Genome-Wide Screen Reveals Drivers of Ciprofloxacin Tolerance Mechanisms

Persisters are a bacterial subpopulation that exhibits tolerance to antibiotics and plays a critical role in chronic and recurrent infections. However, the general mechanisms underlying persister formation and antibiotic tolerance remain poorly understood. Dissection of the underlying mechanisms is essential for developing effective therapeutic strategies against persister-associated infections.

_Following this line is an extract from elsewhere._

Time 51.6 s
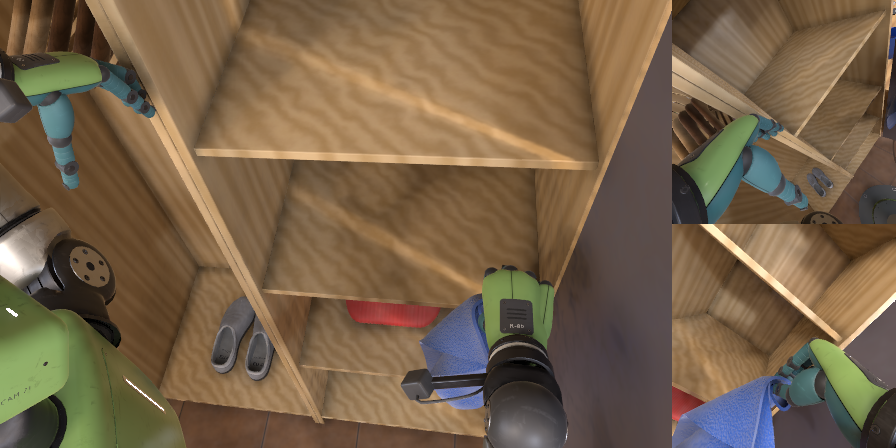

In this study, the authors employed a two-step genome-wide screening strategy using the Escherichia coli Keio single-gene deletion library to systematically identify genes associated with ciprofloxacin tolerance. Each mutant was cultured to late stationary phase to induce persister formation, then diluted into fresh medium and treated with antibiotics, eventually allowing the identification of 37 ciprofloxacin-sensitive mutants (primarily involved in DNA repair and energy metabolism) and 11 ciprofloxacin-tolerant mutants (mainly associated with amino acid and NAD synthesis). Among these, 25 genes were linked to persistence for the first time. Sensitive mutants (ΔruvC, Δrnr, ΔatpC, and ΔatpF) showed specific sensitivity to quinolones, while tolerant mutants (ΔmetR, ΔmetE, ΔleuB, ΔleuL, ΔnadB, and ΔnadC) also exhibited tolerance to ampicillin and gentamicin.

Further analysis revealed a negative correlation between ATP levels and ciprofloxacin tolerance across genetically distinct mutants: ATP levels were down-regulated in tolerant mutants and up-regulated in sensitive ones. This relationship held true even when ATP levels were chemically modulated using metabolites, nutrients, or respiratory inhibitors. Moreover, ciprofloxacin persistence was closely associated with reduced antibiotic uptake and lower reactive oxygen species (ROS) accumulation.

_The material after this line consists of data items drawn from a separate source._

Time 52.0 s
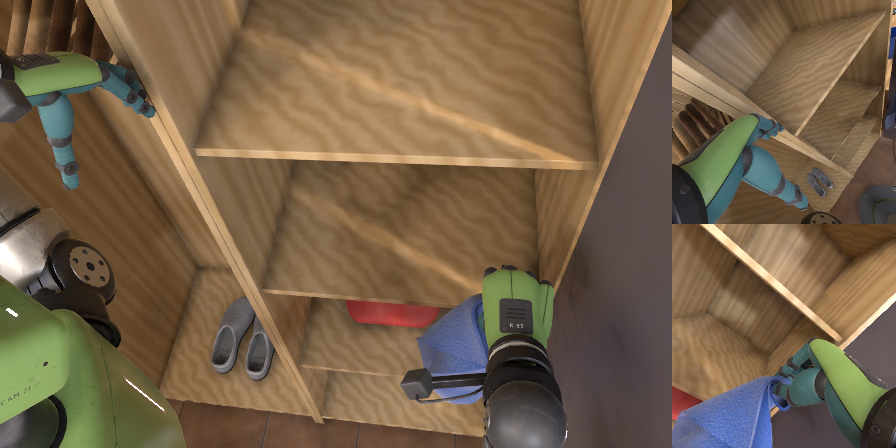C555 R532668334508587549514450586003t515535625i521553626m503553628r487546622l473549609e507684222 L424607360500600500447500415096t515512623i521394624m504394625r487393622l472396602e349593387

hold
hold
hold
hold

These findings highlight a universal regulatory role of ATP in ciprofloxacin tolerance across diverse genetic backgrounds, likely through modulating antibiotic uptake and ROS accumulation. This work not only provides new insights into persister biology but also suggests that nutrient-rich conditions may help eradicate persisters in clinical settings. Future strategies targeting ATP modulation could offer novel approaches for managing recurrent and chronic infections.